Within CompBioMed2, we have achieved a number of technical developments for the HemeLB code and are continuing to work towards several more. The port to NVIDIA GPUs is the primary exemplar of this, resulting in the strong scaling results presented above. Efforts within CompBioMed2 have also developed a port for AMD GPUs and the performance of this is currently being evaluated. Within the next 12 months, it is possible that similar work will be undertaken to enable use on Intel GPUs (such as being used in LRZ’s SuperMUC-NG Phase 2). Whilst platform-agnostic programming is an ideal goal, it will take time before a consensus is reached on how this is to be best achieved for GPUs (if possible). Further optimization work (current and ongoing) with LRZ has been focused on improving the performance of HemeLB on SuperMUC-NG. This has included an update of the intrinsics used to accelerate key computational kernels within the code – this effort has demonstrated improvements to the parallel efficiency of the code and we are currently working to evaluate the large-scale performance of these. Ongoing work will further look at how memory management could be optimized for this machine. Whilst all of these could be described as co-design, further explicit co-design efforts are currently in the planning stages for the possible use of HemeLB as benchmark code for testing, evaluating and commissioning new hardware such as NVIDIA’s GPU hardware development kits (at UCL), SuperMUC-NG Phase 2 (at LRZ) and the upcoming European Processor (with ATOS).

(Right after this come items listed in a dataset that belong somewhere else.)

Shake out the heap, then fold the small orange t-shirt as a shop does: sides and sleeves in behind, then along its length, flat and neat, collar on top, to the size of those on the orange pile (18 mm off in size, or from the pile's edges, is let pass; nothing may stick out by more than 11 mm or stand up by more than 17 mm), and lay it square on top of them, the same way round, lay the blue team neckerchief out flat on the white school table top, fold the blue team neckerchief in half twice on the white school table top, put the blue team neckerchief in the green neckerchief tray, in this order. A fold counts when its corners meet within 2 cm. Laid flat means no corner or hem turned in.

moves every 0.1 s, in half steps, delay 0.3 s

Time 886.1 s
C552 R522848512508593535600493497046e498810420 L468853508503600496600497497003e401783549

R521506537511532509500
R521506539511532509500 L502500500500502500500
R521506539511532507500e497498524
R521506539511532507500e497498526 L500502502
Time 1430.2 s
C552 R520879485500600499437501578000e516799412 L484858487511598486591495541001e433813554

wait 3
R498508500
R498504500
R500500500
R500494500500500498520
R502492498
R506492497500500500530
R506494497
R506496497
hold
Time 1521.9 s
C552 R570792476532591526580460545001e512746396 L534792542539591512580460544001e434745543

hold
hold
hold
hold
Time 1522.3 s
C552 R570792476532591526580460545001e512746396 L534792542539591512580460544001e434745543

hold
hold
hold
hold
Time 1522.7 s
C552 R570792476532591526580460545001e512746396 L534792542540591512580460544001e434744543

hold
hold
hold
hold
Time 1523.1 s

As part of the work in CompBioMed, EPCC have developed a service called the HemeLB High Performance Offload service (Hoff) which allows to offloads HemeLB simulations to a remote HPC system, using a set of REST endpoints for submitting and managing computational jobs on remote resources. With the Hoff, existing Portals or existing SaaS offerings are able to upload its input files to a server connected to the HPC system where the simulation will be executed. After copying the input data sets onto the target HPC system, the Hoff schedule and execute the simulations, and, once completed, notify the user and allow for retrieve of the output data. The tool is currently interfaced between a portal, PolNet, which extents the functionality of HemeLB, with the Cirrus HPC system, and EPCC is currently working to extend its functionalities to work with the SLURM scheduling system.